Part 2: cellbrowser.conf and cbBuild

Next up is modifying the cellbrowser.conf and building a cell browser for this dataset.

First, open the cellbrowser.conf file using vim:

vim cellbrowser.conf

Edit the name and shortLabel fields of your cellbrowser.conf so that it matches the following:

name='mouse-dev-neocortex'
shortLabel='Developing Mouse Neocortex'

Build the cell browser into your public_html directory

cbBuild -o ~/public_html/cb

Look at your cell browser! It should be at https://hgwdev.gi.ucsc.edu/~${hgwdev_username}/cb/. It should look something like this:

CbImportSeurat first export display.png

Similar to the dataset we imported as part of the cbImportScanpy example above, do you notice any changes that could be made that might make the data understandable to a user?
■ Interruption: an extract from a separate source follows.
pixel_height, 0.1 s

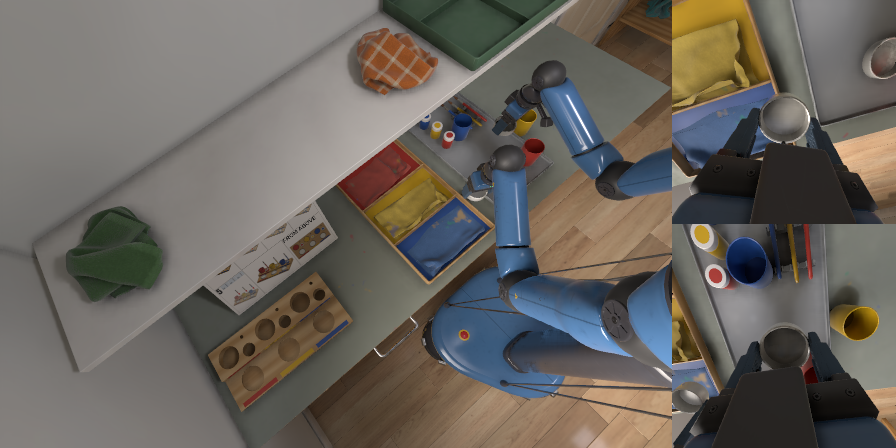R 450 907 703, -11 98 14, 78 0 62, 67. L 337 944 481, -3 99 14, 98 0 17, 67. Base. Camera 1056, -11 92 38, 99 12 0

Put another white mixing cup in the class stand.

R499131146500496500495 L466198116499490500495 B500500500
Maybe ‘layouts’ that need to be removed because they're uninformative? Or sample text that needs to be changed? We’ll go through some of those changes in the next part.
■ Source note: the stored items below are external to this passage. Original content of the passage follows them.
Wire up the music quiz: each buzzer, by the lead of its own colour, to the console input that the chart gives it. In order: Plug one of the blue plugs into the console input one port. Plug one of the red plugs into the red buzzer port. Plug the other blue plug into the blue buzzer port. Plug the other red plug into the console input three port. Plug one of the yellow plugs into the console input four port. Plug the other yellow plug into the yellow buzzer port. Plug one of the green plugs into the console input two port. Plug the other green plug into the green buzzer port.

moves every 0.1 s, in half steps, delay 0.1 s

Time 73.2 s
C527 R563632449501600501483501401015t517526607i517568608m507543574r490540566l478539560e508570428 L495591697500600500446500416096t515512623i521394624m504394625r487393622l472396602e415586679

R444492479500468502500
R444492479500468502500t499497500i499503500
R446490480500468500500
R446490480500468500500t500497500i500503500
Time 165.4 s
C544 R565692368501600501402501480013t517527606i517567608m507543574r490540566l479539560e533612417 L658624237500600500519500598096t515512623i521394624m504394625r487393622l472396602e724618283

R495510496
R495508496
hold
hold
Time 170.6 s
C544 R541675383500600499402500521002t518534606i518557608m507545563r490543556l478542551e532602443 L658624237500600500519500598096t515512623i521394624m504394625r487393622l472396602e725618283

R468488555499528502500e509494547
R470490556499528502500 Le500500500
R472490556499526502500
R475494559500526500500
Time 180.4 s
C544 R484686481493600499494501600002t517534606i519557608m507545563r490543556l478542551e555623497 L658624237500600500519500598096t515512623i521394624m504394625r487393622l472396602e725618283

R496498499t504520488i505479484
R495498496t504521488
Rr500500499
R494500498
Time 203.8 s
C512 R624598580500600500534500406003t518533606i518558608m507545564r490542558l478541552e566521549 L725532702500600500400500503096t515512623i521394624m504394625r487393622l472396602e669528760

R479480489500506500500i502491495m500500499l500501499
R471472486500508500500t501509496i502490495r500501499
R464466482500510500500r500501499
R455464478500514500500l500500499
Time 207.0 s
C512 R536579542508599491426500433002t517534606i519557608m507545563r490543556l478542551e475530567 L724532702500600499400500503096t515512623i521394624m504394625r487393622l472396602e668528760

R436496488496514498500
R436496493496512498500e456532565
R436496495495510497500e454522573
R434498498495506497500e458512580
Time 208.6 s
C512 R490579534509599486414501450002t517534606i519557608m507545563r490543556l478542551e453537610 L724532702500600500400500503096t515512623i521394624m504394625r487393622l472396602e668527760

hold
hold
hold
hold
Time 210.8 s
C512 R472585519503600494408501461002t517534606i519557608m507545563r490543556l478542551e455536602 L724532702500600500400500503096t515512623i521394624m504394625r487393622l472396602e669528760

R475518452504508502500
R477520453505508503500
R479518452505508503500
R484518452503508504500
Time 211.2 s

Part 3: desc.conf and final polish

Finally, we’ll cover filling out a desc.conf with some basic information about this dataset as well as polishing up any last visual details for this dataset.

Open the desc.conf file using vim:

vim desc.conf

For this dataset, we can pull from the paper Li et al itself to fill out the title, abstract, and other information. Edit the following lines in your desc.conf to read:

 
title = "Transcriptional priming as a conserved mechanism of lineage diversification in the developing mouse and human neocortex"
abstract = """
<p>
From
<a href="https://www.science.org/doi/10.1126/sciadv.abd2068"
target="_blank">Li et al</a>:
<p>
How the rich variety of neurons in the nervous system arises from neural stem
cells is not well understood. Using single-cell RNA-sequencing and in vivo
confirmation, we uncover previously unrecognized neural stem and progenitor
cell diversity within the fetal mouse and human neocortex, including multiple
types of radial glia and intermediate progenitors. We also observed that
transcriptional priming underlies the diversification of a subset of
ventricular radial glial cells in both species; genetic fate mapping confirms
that the primed radial glial cells generate specific types of basal progenitors
and neurons. The different precursor lineages therefore diversify streams of
cell production in the developing murine and human neocortex. These data show
that transcriptional priming is likely a conserved mechanism of mammalian
neural precursor lineage specialization.
"""

methods="""
<section>Dimension reduction and clustering</section>
<p>
We used PCA and t-distributed SNE as our main dimension reduction
approaches. PCA was performed with RunPCA function (Seurat) using HVGs.
Following PCA, we conducted JACKSTRAW analysis with 100 iterations to identify
statistically significant (P < 0.01) PCs that were driving systematic
variation. We used t-SNE to present data in 2D coordinates, generated by
RunTSNE function in Seurat. Significant PCs identified by JACKSTRAW analysis
were used as input. Perplexity was set to 30. t-SNE plots were generated using
R package ggplot2. Clustering was done with the Luvain-Jaccard algorithm
using t-SNE coordinates by FindClusters function from Seurat with default
setting.
"""

paper_url="https://advances.sciencemag.org/content/6/45/eabd2068 Li et al. 2020. Sci Adv."
pmid = "33158872"
geo_series = "GSE143949"
sra_study = "SRP243456"
bioproject = "PRJNA602313"

Make these changes to the cellbrowser.conf:

coords=[{"file": "tsne.coords.tsv", "shortLabel": "Seurat tsne"}]
body_parts=["brain","neocortex"]

Rebuild the dataset

cbBuild -o ~/public_html/cb

Check it out: https://hgwdev.gi.ucsc.edu/~${hgwdev_username}/cb/. It should look something like this:

CbImportSeurat final display.png

What next?

Make other changes to the cellbrowser.conf and desc.conf files to see how they affect the display. What does changing radius or alpha in cellbrowser.conf do? What about adding information for the lab or institution to the desc.conf? (Don't forget to rebuild the dataset between those changes!)